Alexander Ilyashenko was born in 1949 in Moscow into the most ordinary Soviet family. Little is known specifically about the boy’s parents. What distinguished Alexander from other children was that from an early age he became interested in religion, and also began attending an Orthodox church.


Archpriest Alexander Ilyashenko

After graduating from school, Alexander Ilyashenko entered the Moscow Aviation Institute. In 1972 he graduated from the faculty of aircraft engines. After completing his studies, the young man worked for a long time at the Kurchatov Institute of Atomic Energy.

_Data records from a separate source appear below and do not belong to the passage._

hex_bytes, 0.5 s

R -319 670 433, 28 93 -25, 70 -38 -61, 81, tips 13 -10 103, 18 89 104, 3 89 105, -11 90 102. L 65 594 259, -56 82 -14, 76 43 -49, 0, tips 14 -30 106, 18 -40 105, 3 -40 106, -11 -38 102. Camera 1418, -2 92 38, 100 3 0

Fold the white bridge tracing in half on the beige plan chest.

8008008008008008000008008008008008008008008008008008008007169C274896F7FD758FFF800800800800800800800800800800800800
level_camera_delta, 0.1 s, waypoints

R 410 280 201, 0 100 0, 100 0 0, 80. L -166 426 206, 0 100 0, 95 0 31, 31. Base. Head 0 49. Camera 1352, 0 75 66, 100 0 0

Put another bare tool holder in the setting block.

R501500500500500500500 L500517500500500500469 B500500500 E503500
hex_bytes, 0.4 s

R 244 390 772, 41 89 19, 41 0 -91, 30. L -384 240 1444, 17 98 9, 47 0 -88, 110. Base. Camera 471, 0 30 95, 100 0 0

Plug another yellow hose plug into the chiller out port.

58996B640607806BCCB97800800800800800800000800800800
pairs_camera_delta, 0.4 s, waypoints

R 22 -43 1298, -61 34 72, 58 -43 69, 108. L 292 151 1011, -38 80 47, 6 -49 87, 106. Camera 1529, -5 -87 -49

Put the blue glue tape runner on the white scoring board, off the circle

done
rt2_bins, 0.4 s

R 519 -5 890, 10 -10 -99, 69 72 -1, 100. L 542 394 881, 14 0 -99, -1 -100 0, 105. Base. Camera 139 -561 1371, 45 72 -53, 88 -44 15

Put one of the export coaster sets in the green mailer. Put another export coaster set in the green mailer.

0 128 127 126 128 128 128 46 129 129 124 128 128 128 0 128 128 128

My whole life was devoted to interesting work. Alexander was engaged in neutron physical calculations of nuclear reactors.

Ministry of the Orthodox Church

The childhood dream of serving in church did not die in my soul. So in 1995, Alexander graduated from the theological faculty at the St. Tikhon’s Theological Institute. After this, the man was ordained to the rank of deacon. Alexander began to serve in the Vysoko-Petrovsky Monastery, the temple of St. Sergius of Radonezh. In the same year, the future archpriest became a priest.

2004 was a significant year for Alexander Ilyashenko. He was awarded for his faithful service to the Lord, for his zeal and endless faith by the Patriarch of Moscow and All Rus' Alexy II himself. Alexander received the right to wear a pectoral cross. In the same year, together with his faithful parishioners, he created the website “Orthodoxy and Peace,” but more on that later.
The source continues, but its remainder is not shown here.